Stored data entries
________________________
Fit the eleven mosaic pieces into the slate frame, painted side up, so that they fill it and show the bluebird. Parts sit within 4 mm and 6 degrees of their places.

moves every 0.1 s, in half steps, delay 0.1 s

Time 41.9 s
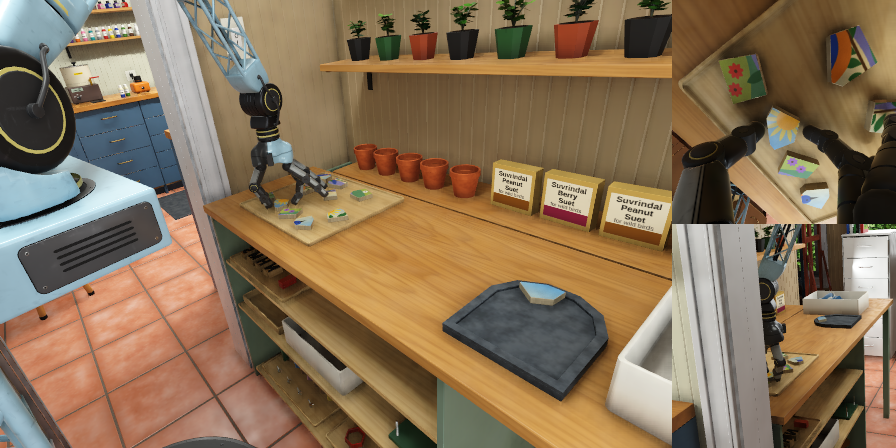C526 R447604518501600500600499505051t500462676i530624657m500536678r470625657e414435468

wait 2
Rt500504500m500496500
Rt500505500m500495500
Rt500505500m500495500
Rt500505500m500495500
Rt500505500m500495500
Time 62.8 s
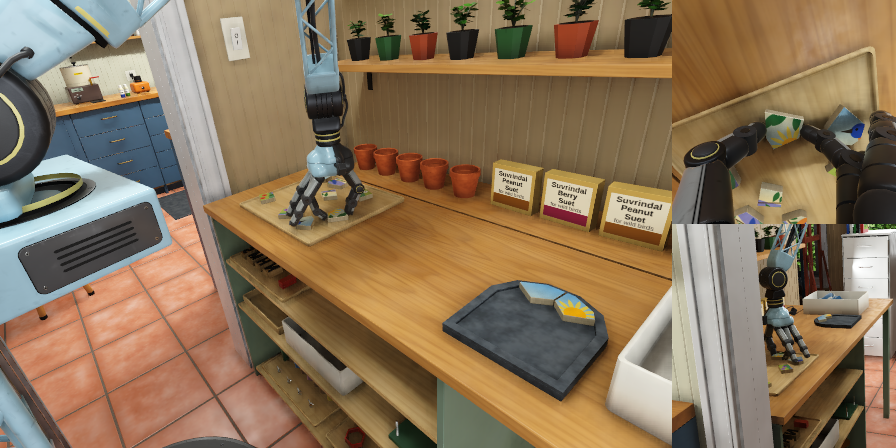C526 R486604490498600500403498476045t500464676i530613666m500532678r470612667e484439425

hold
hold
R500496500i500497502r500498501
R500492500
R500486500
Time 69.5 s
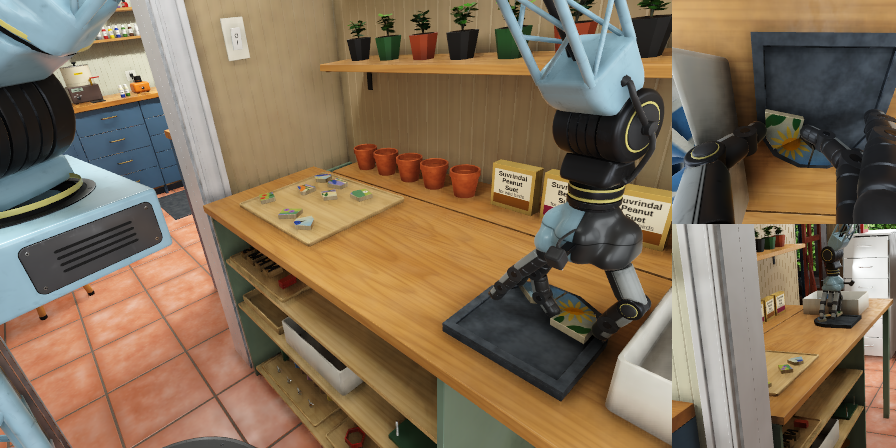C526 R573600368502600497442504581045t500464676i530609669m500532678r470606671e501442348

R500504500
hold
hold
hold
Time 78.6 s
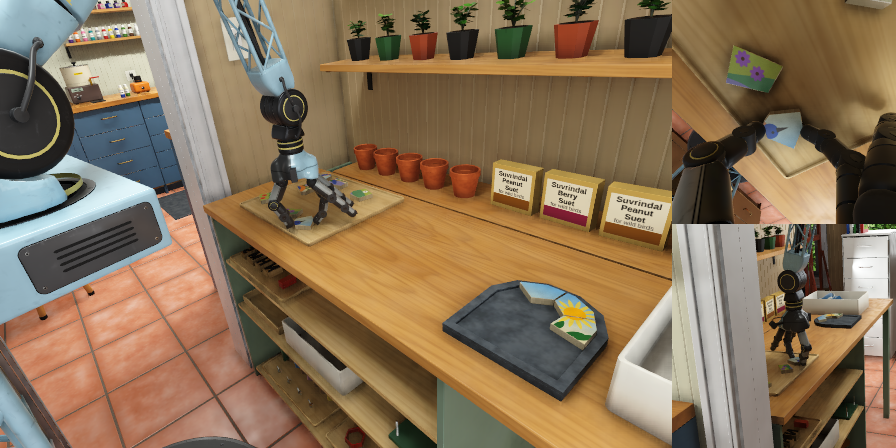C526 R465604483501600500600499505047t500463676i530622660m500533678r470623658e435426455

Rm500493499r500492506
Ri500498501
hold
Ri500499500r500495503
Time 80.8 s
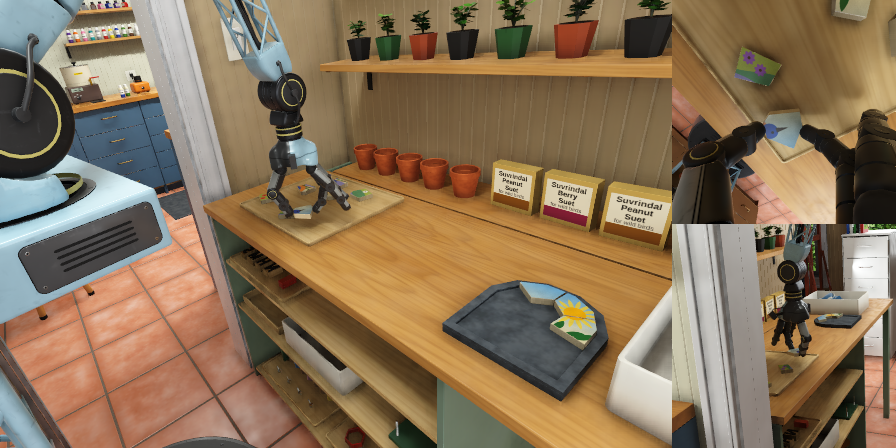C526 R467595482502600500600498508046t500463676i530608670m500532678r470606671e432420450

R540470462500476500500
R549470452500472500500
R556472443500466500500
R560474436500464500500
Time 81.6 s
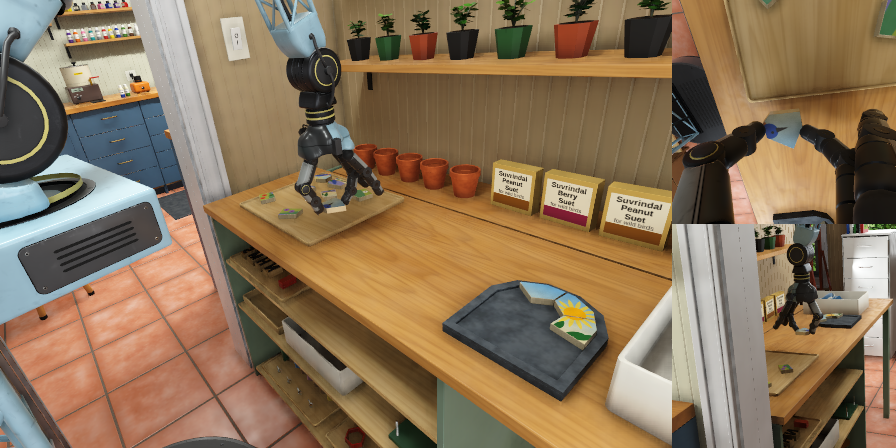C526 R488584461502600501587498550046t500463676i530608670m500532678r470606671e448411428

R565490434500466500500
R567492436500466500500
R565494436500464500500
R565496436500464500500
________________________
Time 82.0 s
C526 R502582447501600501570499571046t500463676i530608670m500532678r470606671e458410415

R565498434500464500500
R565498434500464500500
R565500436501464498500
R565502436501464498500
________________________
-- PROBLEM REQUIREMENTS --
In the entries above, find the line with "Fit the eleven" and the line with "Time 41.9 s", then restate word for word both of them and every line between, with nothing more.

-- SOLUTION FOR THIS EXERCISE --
Fit the eleven mosaic pieces into the slate frame, painted side up, so that they fill it and show the bluebird. Parts sit within 4 mm and 6 degrees of their places.

moves every 0.1 s, in half steps, delay 0.1 s

Time 41.9 s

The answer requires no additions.